The immune system is a complex multiscale multiphysical object. Understanding its functioning in the frame of systemic analysis implies the use of mathematical modelling, formulation of data consistency criterion, estimation of parameters, uncertainty analysis, and optimal model selection. In this work, we present some promising approaches to modelling the multi-physics immune processes, i.e., cell migration in lymph nodes (LN), lymph flow, homeostatic regulation of immune responses in chronic infections.

To describe the spatial-temporal dynamics of immune responses in lymph LN, we propose a model of lymphocyte migration, based on the second Newton’s law and considering three kinds of forces. The empirical distributions of three lymphocytes motility characteristics were used for model calibration using the Kolmogorov–Smirnov metric.

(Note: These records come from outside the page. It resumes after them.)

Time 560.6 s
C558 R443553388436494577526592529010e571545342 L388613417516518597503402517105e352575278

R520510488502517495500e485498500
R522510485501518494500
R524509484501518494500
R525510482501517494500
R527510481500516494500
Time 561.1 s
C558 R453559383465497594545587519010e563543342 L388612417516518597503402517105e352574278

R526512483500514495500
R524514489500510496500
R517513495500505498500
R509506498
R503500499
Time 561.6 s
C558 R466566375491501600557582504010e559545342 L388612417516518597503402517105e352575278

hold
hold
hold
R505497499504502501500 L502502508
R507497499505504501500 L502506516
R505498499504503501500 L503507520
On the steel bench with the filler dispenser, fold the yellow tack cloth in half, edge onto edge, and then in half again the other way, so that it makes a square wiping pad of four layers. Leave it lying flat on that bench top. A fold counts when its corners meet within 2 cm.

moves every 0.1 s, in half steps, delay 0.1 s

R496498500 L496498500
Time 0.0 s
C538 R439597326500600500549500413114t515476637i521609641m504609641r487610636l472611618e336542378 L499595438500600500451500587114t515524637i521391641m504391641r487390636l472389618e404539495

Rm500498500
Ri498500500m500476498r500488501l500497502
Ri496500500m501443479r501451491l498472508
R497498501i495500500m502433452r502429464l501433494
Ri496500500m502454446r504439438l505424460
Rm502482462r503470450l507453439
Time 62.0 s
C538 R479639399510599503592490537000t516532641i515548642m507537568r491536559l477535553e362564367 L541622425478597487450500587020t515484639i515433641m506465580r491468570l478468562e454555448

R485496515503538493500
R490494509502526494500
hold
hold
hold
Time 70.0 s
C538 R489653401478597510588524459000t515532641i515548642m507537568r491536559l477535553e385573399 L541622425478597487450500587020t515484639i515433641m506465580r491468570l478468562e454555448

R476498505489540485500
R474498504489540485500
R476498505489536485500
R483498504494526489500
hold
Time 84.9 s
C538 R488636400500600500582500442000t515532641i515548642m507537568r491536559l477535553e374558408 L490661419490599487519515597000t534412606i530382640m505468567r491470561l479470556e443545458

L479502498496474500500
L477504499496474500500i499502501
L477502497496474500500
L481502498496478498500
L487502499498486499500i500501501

Prediction of lymph flow in a lymph node requires costly computations, due to diversity of sizes, forms, inner structure of LNs and boundary conditions. We proposed an approach to lymph flow modelling based on replacing the full-fledged computational physics-based model with an artificial neural network (ANN), trained on the set of pre-formed results computed using an initial mechanistic model. The ANN-based model reduces the computational time for some lymph flow characteristics by four orders of magnitude.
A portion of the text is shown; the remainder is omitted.